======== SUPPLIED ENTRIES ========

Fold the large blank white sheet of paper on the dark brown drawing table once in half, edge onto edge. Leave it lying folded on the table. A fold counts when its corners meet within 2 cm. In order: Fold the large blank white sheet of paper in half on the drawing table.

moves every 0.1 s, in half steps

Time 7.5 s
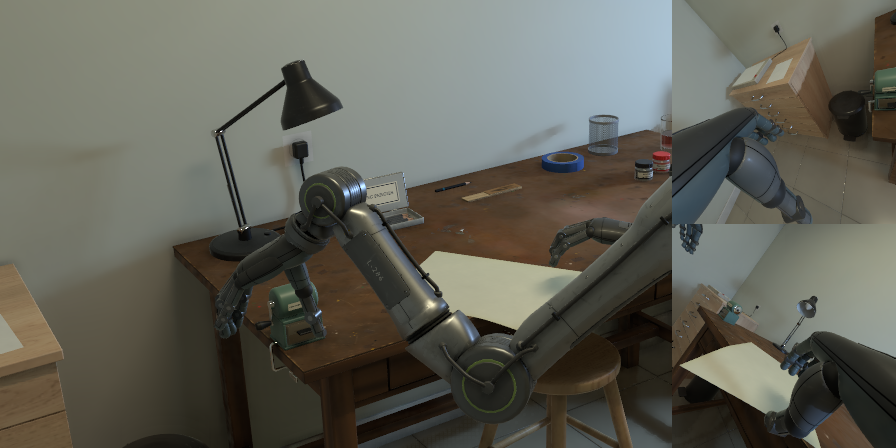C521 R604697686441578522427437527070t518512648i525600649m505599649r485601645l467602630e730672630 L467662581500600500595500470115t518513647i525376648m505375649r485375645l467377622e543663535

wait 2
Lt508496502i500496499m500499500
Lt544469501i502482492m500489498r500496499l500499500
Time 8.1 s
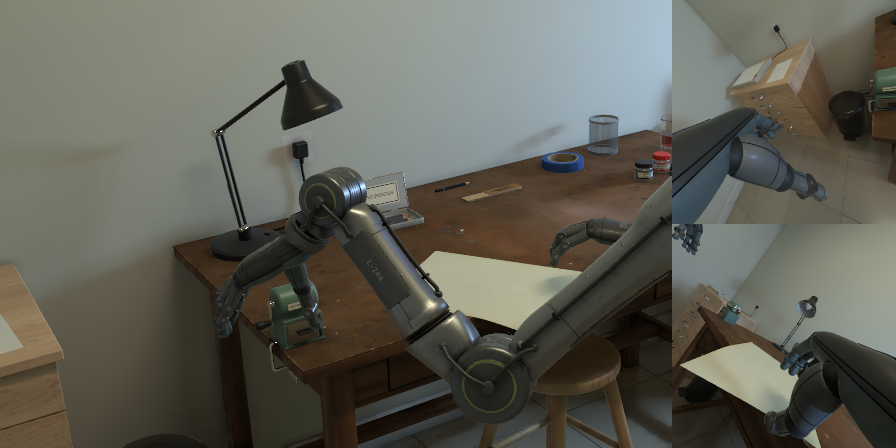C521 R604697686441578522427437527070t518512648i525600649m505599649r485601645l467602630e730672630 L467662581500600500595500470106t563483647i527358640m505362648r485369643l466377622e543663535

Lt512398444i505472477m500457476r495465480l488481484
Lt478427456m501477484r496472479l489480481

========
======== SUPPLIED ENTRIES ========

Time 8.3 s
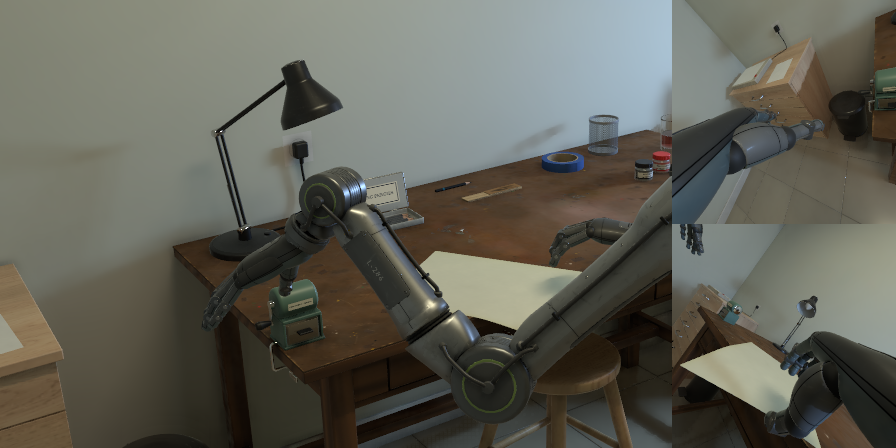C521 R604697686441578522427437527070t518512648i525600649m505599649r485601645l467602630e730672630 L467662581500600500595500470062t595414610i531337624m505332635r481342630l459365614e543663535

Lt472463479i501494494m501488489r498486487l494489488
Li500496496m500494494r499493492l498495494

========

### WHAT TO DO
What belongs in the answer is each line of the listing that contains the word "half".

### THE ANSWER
Fold the large blank white sheet of paper on the dark brown drawing table once in half, edge onto edge. Leave it lying folded on the table. A fold counts when its corners meet within 2 cm. In order: Fold the large blank white sheet of paper in half on the drawing table.
moves every 0.1 s, in half steps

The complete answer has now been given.